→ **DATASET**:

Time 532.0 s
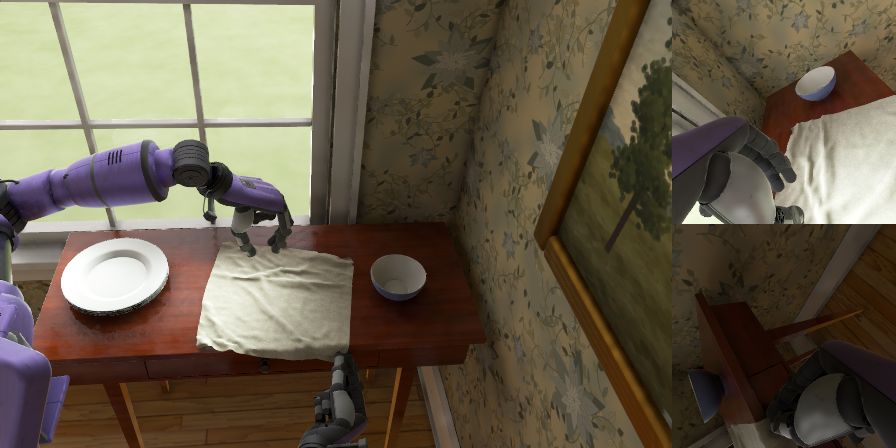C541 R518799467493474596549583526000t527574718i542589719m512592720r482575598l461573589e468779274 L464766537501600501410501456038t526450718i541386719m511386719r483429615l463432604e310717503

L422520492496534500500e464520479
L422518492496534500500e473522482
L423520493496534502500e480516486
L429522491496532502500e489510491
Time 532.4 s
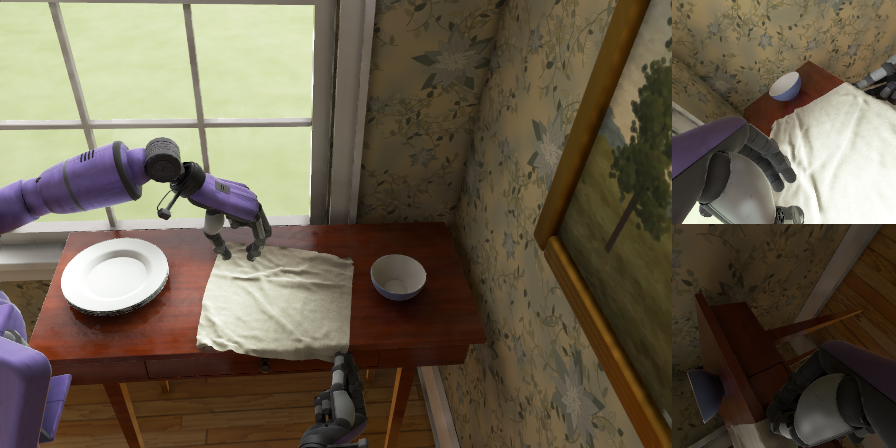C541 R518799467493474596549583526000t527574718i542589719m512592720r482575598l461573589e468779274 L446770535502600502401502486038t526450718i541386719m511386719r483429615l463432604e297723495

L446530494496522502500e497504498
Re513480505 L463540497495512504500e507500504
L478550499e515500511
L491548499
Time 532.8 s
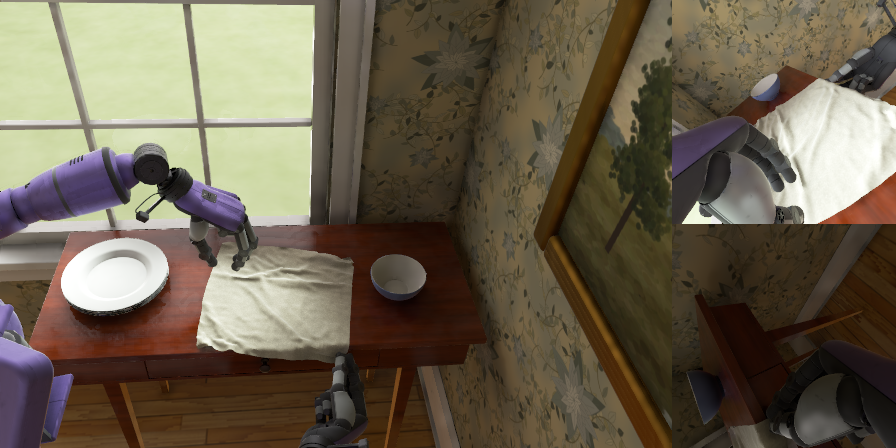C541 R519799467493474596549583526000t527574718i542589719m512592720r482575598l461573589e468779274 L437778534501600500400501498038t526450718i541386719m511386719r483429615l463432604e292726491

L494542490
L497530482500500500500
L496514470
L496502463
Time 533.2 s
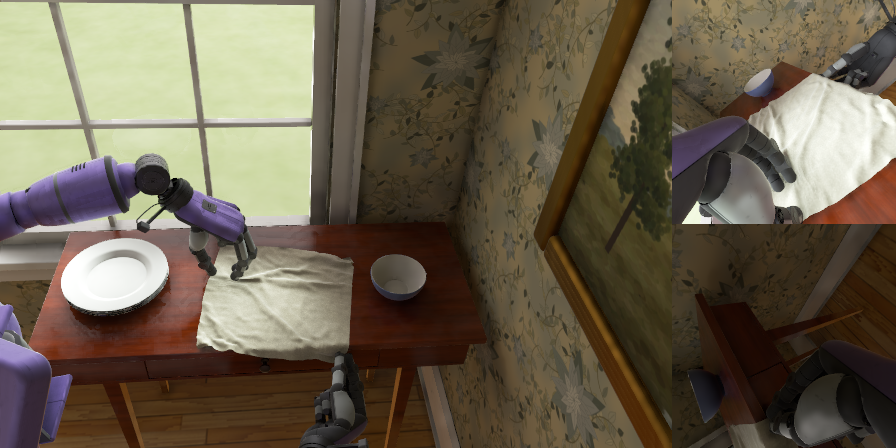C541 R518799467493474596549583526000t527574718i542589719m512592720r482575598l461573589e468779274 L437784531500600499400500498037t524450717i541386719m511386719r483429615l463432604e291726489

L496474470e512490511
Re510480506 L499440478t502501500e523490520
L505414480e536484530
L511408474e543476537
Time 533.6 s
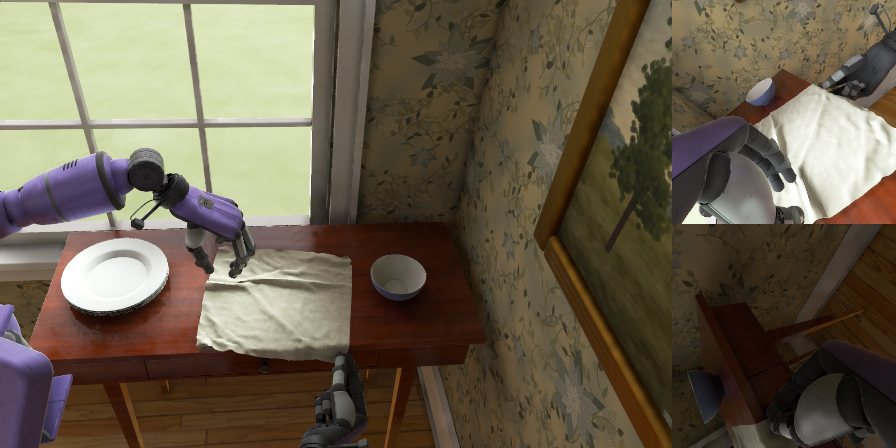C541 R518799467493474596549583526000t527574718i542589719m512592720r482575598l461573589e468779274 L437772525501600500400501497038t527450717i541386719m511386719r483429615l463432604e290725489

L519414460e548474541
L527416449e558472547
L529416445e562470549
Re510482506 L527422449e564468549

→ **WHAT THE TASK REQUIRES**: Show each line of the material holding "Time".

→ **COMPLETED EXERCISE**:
Time 532.0 s
Time 532.4 s
Time 532.8 s
Time 533.2 s
Time 533.6 s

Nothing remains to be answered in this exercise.